Beginning with a review of the relevant statutes, 11 U.S.C. §. 109(d) provides:

Only a person that may be a debtor under chapter 7 of this title, except a stockbroker or a commodity broker, and a railroad may be a debtor under chapter 11 of this title.

11 U.S.C. § 101(41) provides:

“person” includes individual, partnership, and corporation, but does not include governmental unit....

11 U.S.C. § 101(9) provides: “corporation”—

(A) includes—
(i) association having a power or privilege that a private corporation, but not an individual or a partnership, possesses;
(ii) partnership association • organized under a law that makes only the capital subscribed responsible for the debts of such association;
*661 (iii) joint-stock company;
(iv) unincorporated company or association; or
(v) business trust; but
(B) does not include limited partnership.

Prior to the enactment of the Bankruptcy Code, 1 Section 1 of the Bankruptcy Act of 1898 defined the term “corporation” to include trusts “wherein beneficial interest or ownership is evidenced by certificate or other written instrument.” The language was construed to mean transferrable certificates. However, the Code, in its definition of corporation, removed the reference to the structure of beneficial ownership and simply refers to a “business trust.” The legislative history underlying the Code’s definition of “corporation” makes clear that, except for a “business trust,” a trust is not a “person” eligible for bankruptcy relief. In re Medallion Realty Trust, 103 B.R. 8, 10 (Bankr.D.Mass.1989), aff' d, 120 B.R. 245 (D.Mass.1990). Nonetheless, the legislative history sheds little light on the meaning of the term “business trust.” Cutler v. The 65 Security Plan, 831 F.Supp. 1008 (E.D.N.Y.1993).

Moreover, the eases are divided as to whether state 2 or federal law applies to determine whether the entity is a business trust. Cutler v. The 65 Security Plan, supra. In Cutler, Judge Weinstein concluded that

a competing, more extensive, and generally more persuasive body of law has relied on the need for national uniformity and vindication of the federal bankruptcy policy to fashion a definition of “business trust.” As one court reasoned,
Whether an entity is eligible for relief ... is purely a matter of federal law. To hold otherwise would result in different results in different states and an entity would be eligible for relief in one state but not in another. Clearly this is not what Congress intended when it enacted Article I, § 8, Cl. 4 of the Constitution which provides that “Congress shall have the power ... to establish ... uniform laws of the subject of bankruptcies.”

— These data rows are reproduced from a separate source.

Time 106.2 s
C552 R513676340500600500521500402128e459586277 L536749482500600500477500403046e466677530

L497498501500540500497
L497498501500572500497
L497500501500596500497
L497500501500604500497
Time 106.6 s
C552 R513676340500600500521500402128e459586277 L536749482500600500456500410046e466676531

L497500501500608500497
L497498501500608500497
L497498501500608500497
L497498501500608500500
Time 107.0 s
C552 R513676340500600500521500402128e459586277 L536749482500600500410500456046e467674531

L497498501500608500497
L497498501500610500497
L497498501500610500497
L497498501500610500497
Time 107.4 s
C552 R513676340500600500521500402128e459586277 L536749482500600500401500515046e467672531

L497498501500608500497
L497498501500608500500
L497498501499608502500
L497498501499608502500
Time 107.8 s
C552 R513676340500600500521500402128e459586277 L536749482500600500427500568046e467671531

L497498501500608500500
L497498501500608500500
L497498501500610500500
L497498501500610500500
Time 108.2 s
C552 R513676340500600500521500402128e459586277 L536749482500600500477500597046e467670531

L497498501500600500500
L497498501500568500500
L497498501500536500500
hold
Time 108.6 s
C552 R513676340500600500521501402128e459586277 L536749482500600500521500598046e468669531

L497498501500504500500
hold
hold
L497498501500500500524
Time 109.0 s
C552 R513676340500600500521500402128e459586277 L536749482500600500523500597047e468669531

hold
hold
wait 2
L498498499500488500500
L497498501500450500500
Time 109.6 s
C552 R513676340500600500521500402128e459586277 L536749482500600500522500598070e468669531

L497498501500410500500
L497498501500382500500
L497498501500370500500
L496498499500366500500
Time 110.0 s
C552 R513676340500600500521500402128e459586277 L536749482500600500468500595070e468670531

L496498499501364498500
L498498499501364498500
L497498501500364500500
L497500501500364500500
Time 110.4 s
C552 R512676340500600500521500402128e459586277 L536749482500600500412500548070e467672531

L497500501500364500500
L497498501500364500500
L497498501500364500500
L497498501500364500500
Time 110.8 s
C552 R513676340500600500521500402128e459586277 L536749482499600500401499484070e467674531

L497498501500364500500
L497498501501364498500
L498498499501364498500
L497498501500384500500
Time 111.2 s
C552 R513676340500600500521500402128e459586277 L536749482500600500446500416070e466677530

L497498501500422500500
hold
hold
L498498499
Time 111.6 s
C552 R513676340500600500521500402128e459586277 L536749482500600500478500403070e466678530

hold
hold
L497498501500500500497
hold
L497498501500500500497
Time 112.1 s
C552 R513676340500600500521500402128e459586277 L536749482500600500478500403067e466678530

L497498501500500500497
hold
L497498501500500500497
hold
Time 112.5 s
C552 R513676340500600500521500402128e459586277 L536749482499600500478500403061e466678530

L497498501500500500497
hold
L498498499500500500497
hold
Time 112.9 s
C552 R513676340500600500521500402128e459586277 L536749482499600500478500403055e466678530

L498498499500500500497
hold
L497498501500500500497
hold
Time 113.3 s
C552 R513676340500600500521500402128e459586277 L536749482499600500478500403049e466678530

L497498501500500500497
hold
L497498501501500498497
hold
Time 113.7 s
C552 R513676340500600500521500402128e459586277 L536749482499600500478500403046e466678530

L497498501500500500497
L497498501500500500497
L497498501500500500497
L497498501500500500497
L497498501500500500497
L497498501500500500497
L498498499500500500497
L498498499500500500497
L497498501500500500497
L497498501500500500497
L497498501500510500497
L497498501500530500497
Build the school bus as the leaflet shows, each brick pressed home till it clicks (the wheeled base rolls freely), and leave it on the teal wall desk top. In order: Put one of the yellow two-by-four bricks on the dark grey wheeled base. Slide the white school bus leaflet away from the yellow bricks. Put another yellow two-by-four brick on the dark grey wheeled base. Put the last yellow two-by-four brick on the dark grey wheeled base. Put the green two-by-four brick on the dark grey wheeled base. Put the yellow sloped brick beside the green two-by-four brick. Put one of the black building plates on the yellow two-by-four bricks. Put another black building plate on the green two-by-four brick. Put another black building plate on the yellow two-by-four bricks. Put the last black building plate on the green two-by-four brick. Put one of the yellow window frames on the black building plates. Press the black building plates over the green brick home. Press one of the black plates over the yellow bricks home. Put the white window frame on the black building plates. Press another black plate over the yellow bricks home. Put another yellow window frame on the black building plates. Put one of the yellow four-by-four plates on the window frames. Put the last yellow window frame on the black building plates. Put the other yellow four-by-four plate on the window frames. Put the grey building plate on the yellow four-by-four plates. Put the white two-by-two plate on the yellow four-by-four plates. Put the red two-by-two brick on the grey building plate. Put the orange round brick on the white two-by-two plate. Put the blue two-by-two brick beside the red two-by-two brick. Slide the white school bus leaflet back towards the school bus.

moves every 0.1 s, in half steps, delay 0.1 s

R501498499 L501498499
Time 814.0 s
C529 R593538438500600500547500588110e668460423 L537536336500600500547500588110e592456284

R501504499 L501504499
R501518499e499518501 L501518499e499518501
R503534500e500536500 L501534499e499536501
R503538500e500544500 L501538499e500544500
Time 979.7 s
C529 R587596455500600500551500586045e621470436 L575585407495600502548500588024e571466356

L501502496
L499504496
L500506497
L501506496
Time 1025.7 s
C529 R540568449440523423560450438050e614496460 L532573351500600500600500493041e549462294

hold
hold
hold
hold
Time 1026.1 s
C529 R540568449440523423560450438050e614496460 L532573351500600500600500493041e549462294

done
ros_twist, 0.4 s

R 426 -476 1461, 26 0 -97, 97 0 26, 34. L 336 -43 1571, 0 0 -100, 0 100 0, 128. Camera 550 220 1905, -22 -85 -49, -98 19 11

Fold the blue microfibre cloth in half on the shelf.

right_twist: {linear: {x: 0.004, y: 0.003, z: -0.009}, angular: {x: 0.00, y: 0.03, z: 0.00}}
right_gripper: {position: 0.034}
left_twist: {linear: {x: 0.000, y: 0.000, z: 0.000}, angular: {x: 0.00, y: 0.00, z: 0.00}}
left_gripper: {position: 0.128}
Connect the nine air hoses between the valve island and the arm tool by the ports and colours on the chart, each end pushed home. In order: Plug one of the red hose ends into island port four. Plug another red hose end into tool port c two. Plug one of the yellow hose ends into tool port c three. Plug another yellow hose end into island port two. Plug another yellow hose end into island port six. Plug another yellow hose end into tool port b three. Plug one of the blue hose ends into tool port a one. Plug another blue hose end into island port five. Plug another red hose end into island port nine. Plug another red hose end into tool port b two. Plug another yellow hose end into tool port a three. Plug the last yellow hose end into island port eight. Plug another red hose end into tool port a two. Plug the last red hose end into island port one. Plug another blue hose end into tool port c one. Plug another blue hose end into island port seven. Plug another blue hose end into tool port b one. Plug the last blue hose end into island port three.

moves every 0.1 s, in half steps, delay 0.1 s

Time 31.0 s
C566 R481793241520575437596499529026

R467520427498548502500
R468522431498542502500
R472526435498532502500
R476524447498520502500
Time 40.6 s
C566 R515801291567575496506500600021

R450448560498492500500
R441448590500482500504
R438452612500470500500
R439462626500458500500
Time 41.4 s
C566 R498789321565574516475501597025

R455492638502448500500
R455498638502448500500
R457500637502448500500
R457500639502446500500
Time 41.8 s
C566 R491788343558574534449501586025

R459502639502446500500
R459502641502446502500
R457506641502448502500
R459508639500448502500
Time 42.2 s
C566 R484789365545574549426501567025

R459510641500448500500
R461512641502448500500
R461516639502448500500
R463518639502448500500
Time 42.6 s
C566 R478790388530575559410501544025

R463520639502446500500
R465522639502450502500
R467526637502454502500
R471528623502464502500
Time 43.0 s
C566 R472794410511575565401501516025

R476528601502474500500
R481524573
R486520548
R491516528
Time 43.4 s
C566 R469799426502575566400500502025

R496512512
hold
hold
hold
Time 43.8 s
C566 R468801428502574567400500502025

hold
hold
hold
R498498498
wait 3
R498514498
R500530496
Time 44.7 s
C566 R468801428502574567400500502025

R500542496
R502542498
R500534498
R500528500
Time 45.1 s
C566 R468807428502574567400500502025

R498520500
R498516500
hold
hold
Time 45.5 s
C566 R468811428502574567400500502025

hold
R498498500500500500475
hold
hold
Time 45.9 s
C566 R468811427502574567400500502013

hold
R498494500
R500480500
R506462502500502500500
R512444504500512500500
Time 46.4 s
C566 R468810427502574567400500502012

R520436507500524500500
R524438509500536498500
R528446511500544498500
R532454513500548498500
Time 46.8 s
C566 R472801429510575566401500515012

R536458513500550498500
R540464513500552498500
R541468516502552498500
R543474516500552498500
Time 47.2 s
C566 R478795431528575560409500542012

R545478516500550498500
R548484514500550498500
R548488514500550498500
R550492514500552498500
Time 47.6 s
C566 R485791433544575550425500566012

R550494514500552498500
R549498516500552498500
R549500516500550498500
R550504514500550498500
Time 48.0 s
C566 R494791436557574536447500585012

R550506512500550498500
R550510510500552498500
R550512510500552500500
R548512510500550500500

Cutler, supra, 831 F.Supp. at 1015 (quoting In re Arehart, 52 B.R. 308 (Bankr.M.D.Fla.1985)).

The Debtor cites In re Sung Soo Rim Irrevocable Intervivos Trust, 177 B.R. 673 (Bankr.C.D.Cal.1995), for the proposition that the Court must determine (1) whether state law recognizes a separate entity called a business trust, and (2) whether the debtor qualifies as a business trust under the relevant state law requirements. See Debtor’s Mem., at 4. The Debtor is correct that the Sung Soo Rim court stated the same. The Sung Soo Rim court farther states, however, that:

The inquiry could stop here. That would be appropriate if the determination of formal compliance with state law requirements were to be given conclusive effect on the issue of eligibility, as would be the case if the issue were the creation or definition of enforceable property rights. On substantive rights, state law governs and binds federal bankruptcy court. But the availability of access to the federal bankruptcy courts and the availability of bankruptcy relief itself are ultimately questions of federal, not state, law. Standing to file a bankruptcy ease — which is what “eligibility” really means — is a procedural question, not a substantive one. The states have no right to open or close the door to federal bankruptcy relief.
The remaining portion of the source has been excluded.